這頭一位不是別人,正是柏遼茲·米哈伊爾·亞曆大山羅維奇,他是莫斯科幾個主要的文藝工作者聯合會之一“莫文聯”的理事會主席,同時兼任某大型文學刊物的主編。他身旁的年輕人則是常以“無家漢”的筆名發表作品的詩人波內列夫·伊萬·尼古拉耶維奇。

……

這時又發生了第二樁怪事,不過它隻涉及柏遼茲一個人:忽然,柏遼茲不再打嗝了,隻覺得心髒咚地跳了一下,便無影無蹤了;過了一會兒心髒回到原處,上麵卻像是插了一根鈍針。不僅如此,他還突然感到一種莫名其妙的恐懼,恨不得馬上不顧一切地逃離這牧首湖畔。他惶惑地回頭望了望,仍不明白自己究竟怕什麼。他的臉變得煞白,他掏出手絹擦了擦額頭,暗自想:“我這是怎麼啦?從來沒有過這類事呀……準是心髒出了毛病……勞累過度。看來是得大撒手了,讓一切都見鬼去吧,我呢,先到基斯洛沃德斯克去療養療養……”

忽然,他覺得悶熱的空氣仿佛濃縮起來,奇妙地在他眼前交織成了一個透明的男人,樣子異常奇特:腦袋很小,卻戴著一頂大簷騎手便帽,方格料子上衣十分瘦小,像空氣一樣輕飄飄的……身高足有兩米開外,肩膀卻很窄,瘦得出奇,而且,請您注意,他那副神態活像在捉弄人。

柏遼茲的生活向來一帆風順,所以他很不習慣於看到異常現象。他臉上沒有一絲血色了。他瞪著眼睛,心慌意亂,暗想:“這種事是不可能的……”

可是,有什麼辦法呢,這種事確實在他眼前發生了:瞧,那個細高個兒的透明公民雙腳飄離地麵,正在他眼前左右搖晃呢!

柏遼茲嚇得急忙閉上了眼睛。當他再睜開眼時,一切已經過去:幻影消失了,穿方格衣服的家夥不見了,插在心髒上的那根鈍針也像同時被拔去了。

“咳,真見鬼!”主編大聲說,“你看這事兒,伊萬,剛才我差一點中暑!甚至出現了幻視!”雖然他強作笑容,眼神裏卻依然透著恐懼,兩手還在抖動。

但他終於漸漸鎮靜下來,把手絹一揮,打起精神說:“好吧,咱們接著談……”他繼續談起了剛才因喝杏汁水中斷的話題。

我們後來才知道,那是一場有關基督耶穌的談話。原來主編柏遼茲曾約請詩人為下期雜誌創作一首反宗教題材的長詩。無家漢隻用很短時間就寫出了一首,但遺憾的是主編對這首詩很不滿意。盡管無家漢在詩中描繪主要人物耶穌時所用的陰暗色調已經相當濃重,主編還是認為全詩必須重寫。現在,主編就是在給無家漢上有關耶穌的“課”,指出這位年輕詩人的主要錯誤所在。伊萬·尼古拉耶維奇的詩究竟為什麼沒有寫好,這很難說。也許該怪他有天才而不善於表達,也許是因為他對所寫的題材一無所知。總之,他筆下的耶穌雖說並不討人喜歡,但卻完全是個活生生的人。而柏遼茲現在就是要向他說明:主要問題不在於耶穌本人好壞,而是耶穌這個人物本身在曆史上根本沒有存在過,所有關於耶穌的故事純屬虛構,全是不折不扣的神話。

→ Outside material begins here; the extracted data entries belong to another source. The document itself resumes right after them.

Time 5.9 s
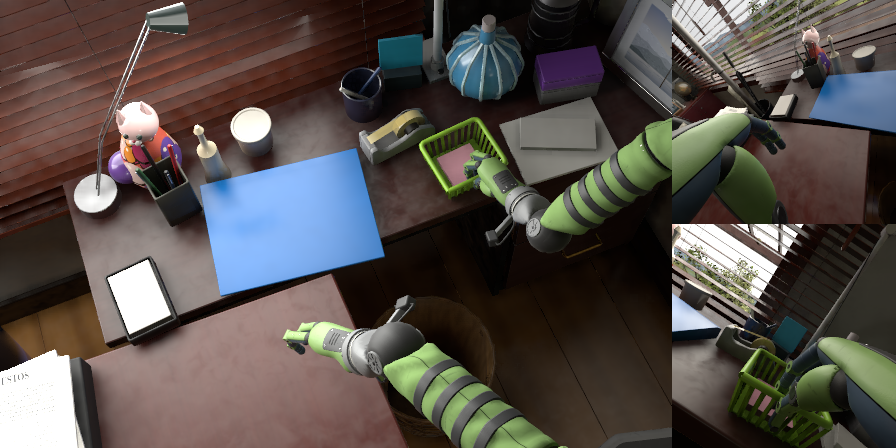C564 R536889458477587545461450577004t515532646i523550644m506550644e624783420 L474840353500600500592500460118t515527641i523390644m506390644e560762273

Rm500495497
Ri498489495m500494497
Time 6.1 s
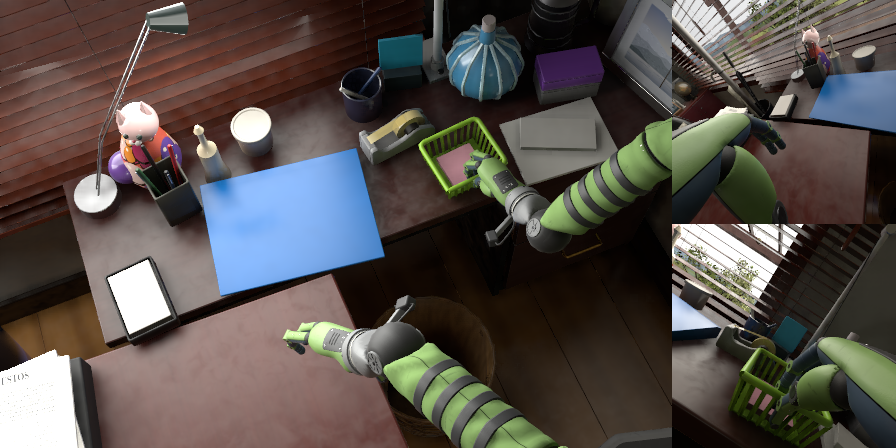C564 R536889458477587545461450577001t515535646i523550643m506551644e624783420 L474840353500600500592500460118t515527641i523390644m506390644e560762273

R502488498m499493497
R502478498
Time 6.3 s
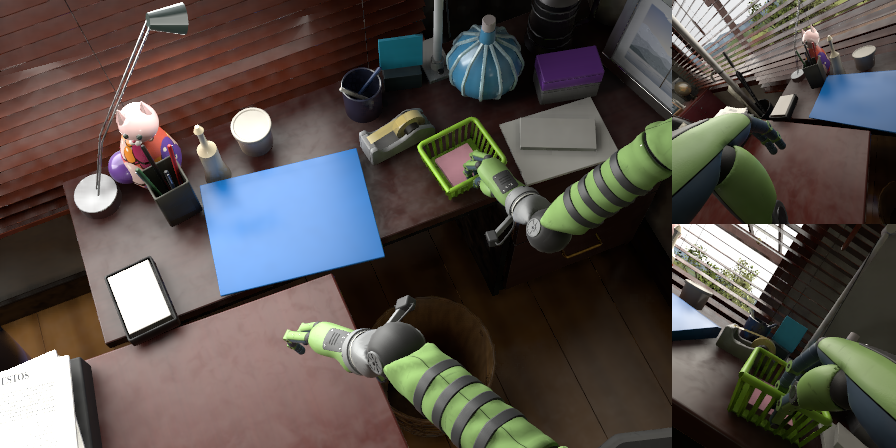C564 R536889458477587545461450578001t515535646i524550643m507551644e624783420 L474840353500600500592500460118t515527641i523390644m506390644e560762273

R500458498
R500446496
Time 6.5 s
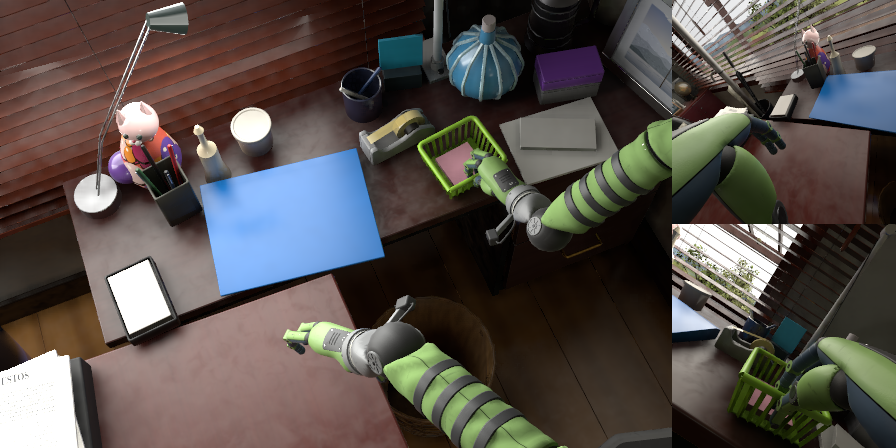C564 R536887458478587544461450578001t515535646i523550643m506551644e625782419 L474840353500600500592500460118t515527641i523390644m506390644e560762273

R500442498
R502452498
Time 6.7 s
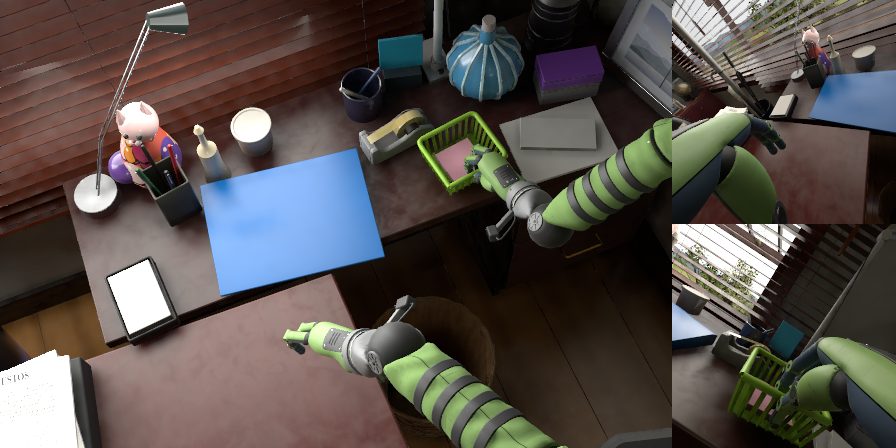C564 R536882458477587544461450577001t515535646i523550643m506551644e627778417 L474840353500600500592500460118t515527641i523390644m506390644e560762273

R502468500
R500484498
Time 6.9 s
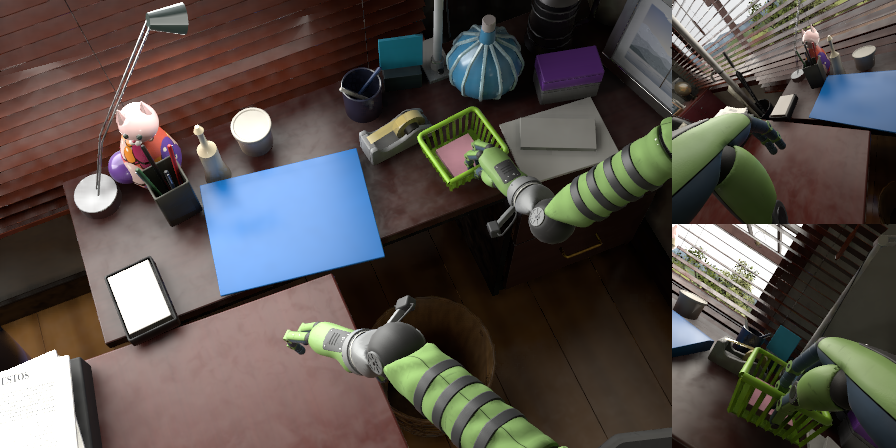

應該說明,這位主編本是個博古通今的大學問家,他的談話自然是旁征博引,有根有據。譬如,他指出:著中的斐洛和博學多才的約瑟夫·弗拉維等古代學者的著作中就隻字未提耶穌其人的存在。這位主編為了表明自己學貫古今,還順便告訴詩人說:著名的塔西佗的《編年史》第十五卷第四十四章中所寫的處死耶穌之事也無非是後世人的偽托編造。

對無家漢來說,柏遼茲所談的一切全都聞所未聞,他惟有用一雙機敏的綠眼睛盯著主編,專心致誌地洗耳恭聽,隻是偶爾打個飽嗝,暗暗咒罵那該死的杏汁水。

“東方人的所有宗教中,”柏遼茲繼續說,“總的說來,全都提到過貞潔處女生育神子的事。所以,並不是基督徒們首先想出了這個新花樣,他們隻不過用同樣方法造就了一個自己的、實際上並未存在過的耶穌而已。因此,您的詩也就應該把重點放到這方麵……”

柏遼茲的男高音在冷清清的林陰道上空飄悠、回蕩著。他的宏論一步比一步玄遠,一層比一層深奧,除非異常飽學而又不擔心弄壞自己腦子的人,沒有誰敢鑽進如此奧秘的學術領域。詩人越聽越有興趣,所受的教益也越來越多:他不僅聽到了關於埃及善神和天地之子奧西裏斯的故事,得知腓尼基人有個法姆斯神,知道了馬爾都克,甚至還聽到了關於不甚有名的、從前墨西哥的阿茨蒂克人曾經十分尊崇的那位威嚴可怖的韋齊普齊神的故事。

恰恰是在米哈伊爾·亞曆山大羅維奇對詩人講到阿茨蒂克人怎樣用麵團塑造韋齊普齊神的形象時,林陰道上出現了頭一個身影。

關於這個人的外貌,坦率地說,隻是到了後來,到了一切都已無法補救的時候,各有關機關才提出各自的描繪材料。可是,把這些材料一對照,又不禁使人瞠目結舌:一份材料說此人身材矮小,鑲著金牙,右腿瘸;另一份材料則說他身軀魁偉,鑲的是白金牙套,左腿瘸;還有一份材料隻是簡要地說此人沒有任何特征。